What we don’t know from the EA4151 trial is we don’t have data telling us for certain that for patients who fail to achieve complete remission that we should stop doing transplant in that setting. As part of the data that were presented on the trial at the recent ASH meeting, it was shown that patients who achieved less than a complete response to their frontline induction therapy or who still had detectable minimal residual disease had a proportion of them convert to MRD negative status following high-dose chemotherapy and autologous transplantation. Their outcomes for that subgroup of patients appeared to be as good as the outcomes for patients who were MRD negative after their initial therapy without a transplant.
What would be helpful would be to know from the TRIANGLE trial whether MRD status at the end of induction therapy predicted outcomes beyond whether or not patients received a BTK inhibitor. In that trial, MRD assessments were performed as exploratory endpoints but those data have not yet been analysed and reported. So we’re waiting to learn about that.

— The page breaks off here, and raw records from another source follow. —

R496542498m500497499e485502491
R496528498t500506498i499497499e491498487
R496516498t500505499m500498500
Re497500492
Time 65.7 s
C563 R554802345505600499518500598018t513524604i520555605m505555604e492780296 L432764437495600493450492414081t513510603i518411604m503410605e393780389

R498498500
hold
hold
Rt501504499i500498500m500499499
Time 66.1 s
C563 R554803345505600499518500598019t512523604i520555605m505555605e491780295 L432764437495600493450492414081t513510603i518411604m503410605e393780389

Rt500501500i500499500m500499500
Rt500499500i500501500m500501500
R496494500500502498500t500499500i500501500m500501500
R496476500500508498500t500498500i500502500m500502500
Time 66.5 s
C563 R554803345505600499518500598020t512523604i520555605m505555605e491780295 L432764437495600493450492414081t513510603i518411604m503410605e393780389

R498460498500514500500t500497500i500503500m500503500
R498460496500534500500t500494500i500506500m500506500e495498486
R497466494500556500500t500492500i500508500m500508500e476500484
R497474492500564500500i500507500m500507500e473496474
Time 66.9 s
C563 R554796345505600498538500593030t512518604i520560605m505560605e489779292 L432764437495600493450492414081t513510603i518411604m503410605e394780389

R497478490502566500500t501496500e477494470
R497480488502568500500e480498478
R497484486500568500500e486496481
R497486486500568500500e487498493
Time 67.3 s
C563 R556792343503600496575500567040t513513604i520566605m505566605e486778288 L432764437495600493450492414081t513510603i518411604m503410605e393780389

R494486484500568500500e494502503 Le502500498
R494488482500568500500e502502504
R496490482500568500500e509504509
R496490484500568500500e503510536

What we can conclude from the evidence from both trials combined is that the majority of patients with mantle cell lymphoma whom we have historically treated with intensive frontline therapy, including high-dose chemotherapy and autologous transplant, are likely to do just as well without a transplant, either if they are documented to be in an MRD negative remission at the end of their induction therapy or if they receive a BTK inhibitor as part of their initial induction course and maintenance therapy, which is the pattern in which it was administered in the TRIANGLE trial. Our own practice since the reporting of these two studies has shifted in that direction where we are now no longer recommending consolidation with an autologous transplant in the frontline setting and we are incorporating a covalent BTK inhibitor into both the induction and maintenance phases of their treatment.